Industrial Applicability

[37] In the slotted waveguide antenna for receiving circularly polarized waves according to the present invention, a dielectric plate having a specified dielectric constant and thickness is formed between an upper conductive plate with slots and a polarizer for converting linearly polarized waves into circularly polarized waves to facilitate impedance matching with the space impedance.
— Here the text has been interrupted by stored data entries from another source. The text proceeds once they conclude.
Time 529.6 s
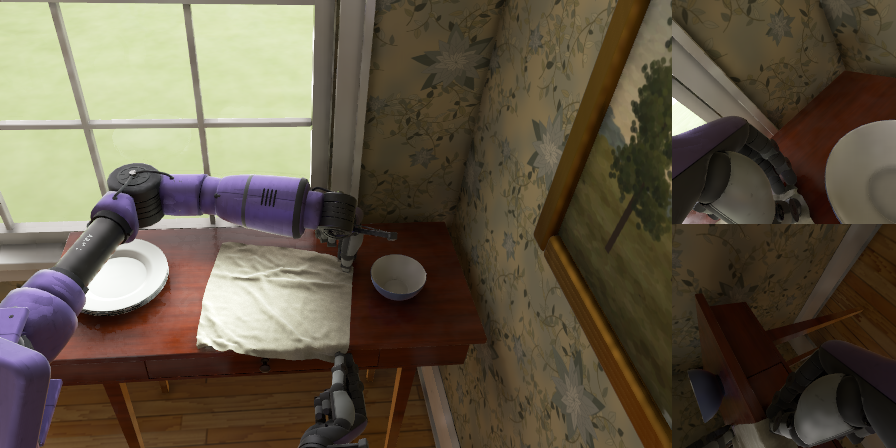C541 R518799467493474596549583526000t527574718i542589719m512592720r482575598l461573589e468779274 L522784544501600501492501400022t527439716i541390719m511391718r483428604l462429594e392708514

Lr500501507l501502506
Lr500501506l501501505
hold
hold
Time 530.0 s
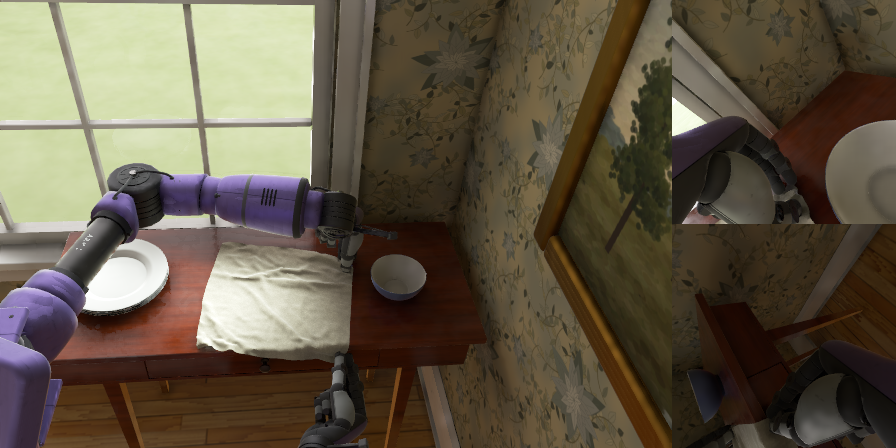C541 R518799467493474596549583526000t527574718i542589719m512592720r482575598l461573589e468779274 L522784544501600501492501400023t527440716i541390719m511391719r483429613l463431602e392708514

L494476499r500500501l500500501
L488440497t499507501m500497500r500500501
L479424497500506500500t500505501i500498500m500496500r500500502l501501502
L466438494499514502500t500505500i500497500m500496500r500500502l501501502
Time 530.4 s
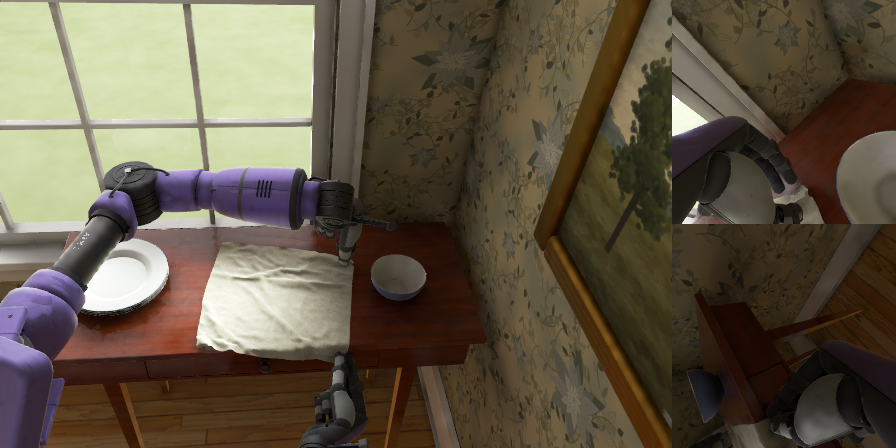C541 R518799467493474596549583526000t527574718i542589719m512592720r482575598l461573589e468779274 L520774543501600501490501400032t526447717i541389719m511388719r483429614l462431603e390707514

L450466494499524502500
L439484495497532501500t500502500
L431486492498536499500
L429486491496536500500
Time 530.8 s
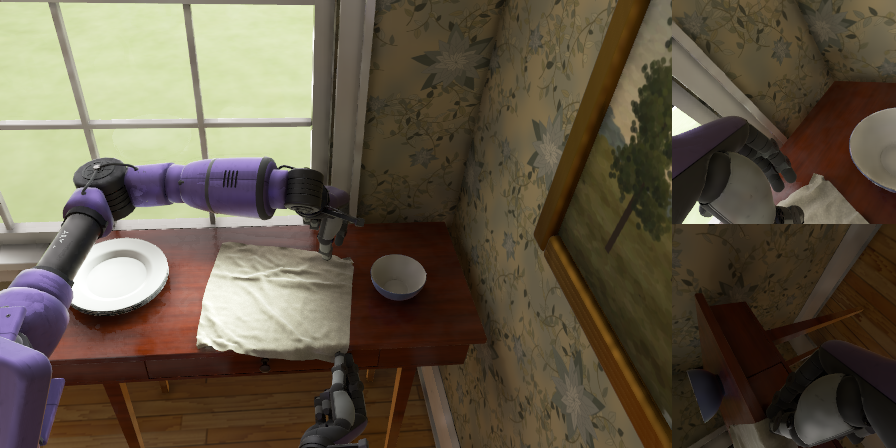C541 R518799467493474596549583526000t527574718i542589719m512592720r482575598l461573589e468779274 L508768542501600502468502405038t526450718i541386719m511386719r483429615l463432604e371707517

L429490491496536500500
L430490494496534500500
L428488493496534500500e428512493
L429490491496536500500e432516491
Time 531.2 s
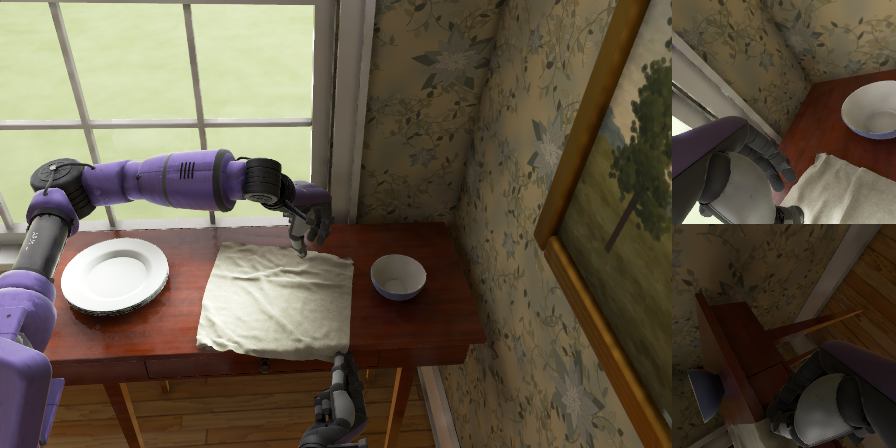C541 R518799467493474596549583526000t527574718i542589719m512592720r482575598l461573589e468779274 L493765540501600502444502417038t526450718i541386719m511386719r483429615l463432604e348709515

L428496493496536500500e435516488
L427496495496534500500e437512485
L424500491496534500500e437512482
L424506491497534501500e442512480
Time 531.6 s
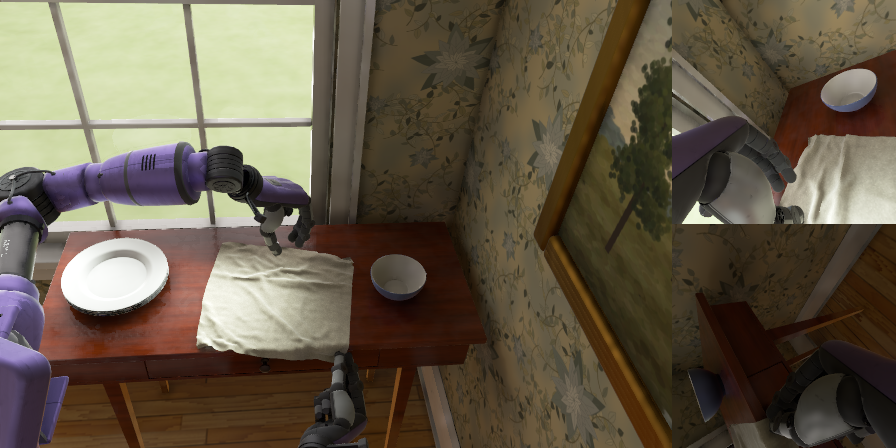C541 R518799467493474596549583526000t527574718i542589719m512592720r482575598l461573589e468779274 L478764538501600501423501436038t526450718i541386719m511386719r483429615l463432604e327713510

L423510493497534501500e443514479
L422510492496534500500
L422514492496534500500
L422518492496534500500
Thus, it is possible to improve the gain of the antenna and enhance the axial ratio and axial ratio bandwidth of circularly polarized waves by reducing the antenna loss according to the impedance mismatching generated in shifting the use frequency.

Claims

Claims

[1] A slotted waveguide antenna for reception of circularly polarized waves, which includes a lower conductive plate and an intermediate conductive plate which are coupled to each other to have a feeding line and a waveguide to which satellite frequency signals are transmitted and an upper conductive plate which is coupled to an upper portion of the intermediate conductive plate and has a plurality of cavities and slots to communicate with the waveguide so as to transmit and receive satellite frequency signals, the slotted waveguide antenna comprising: a polarizer (100) with strip conductors (110) for converting linearly polarized waves into circularly polarized waves and matching stubs (120) which are formed at an upper portion of the upper conductive plate (200); and a dielectric plate (500) which is disposed between the upper conductive plate (200) and the polarizer (100) to perform impedance matching with space impedance.

[2] The slotted waveguide antenna according to claim 1, wherein the dielectric plate

(500) is coupled to the polarizer (100) and the upper conductive plate (200) respectively disposed above and below the dielectric plate (500) through double- sided tapes (510).

[3] The slotted waveguide antenna according to claim 2, wherein through holes

(511) are formed on the double-sided tapes (510) at positions corresponding to the slots (210) formed on the upper conductive plate (200) disposed below the double-sided tape (510).

[4] The slotted waveguide antenna according to claim 1, wherein the dielectric plate

(500) is formed to have a dielectric constant of 1 ~ 2.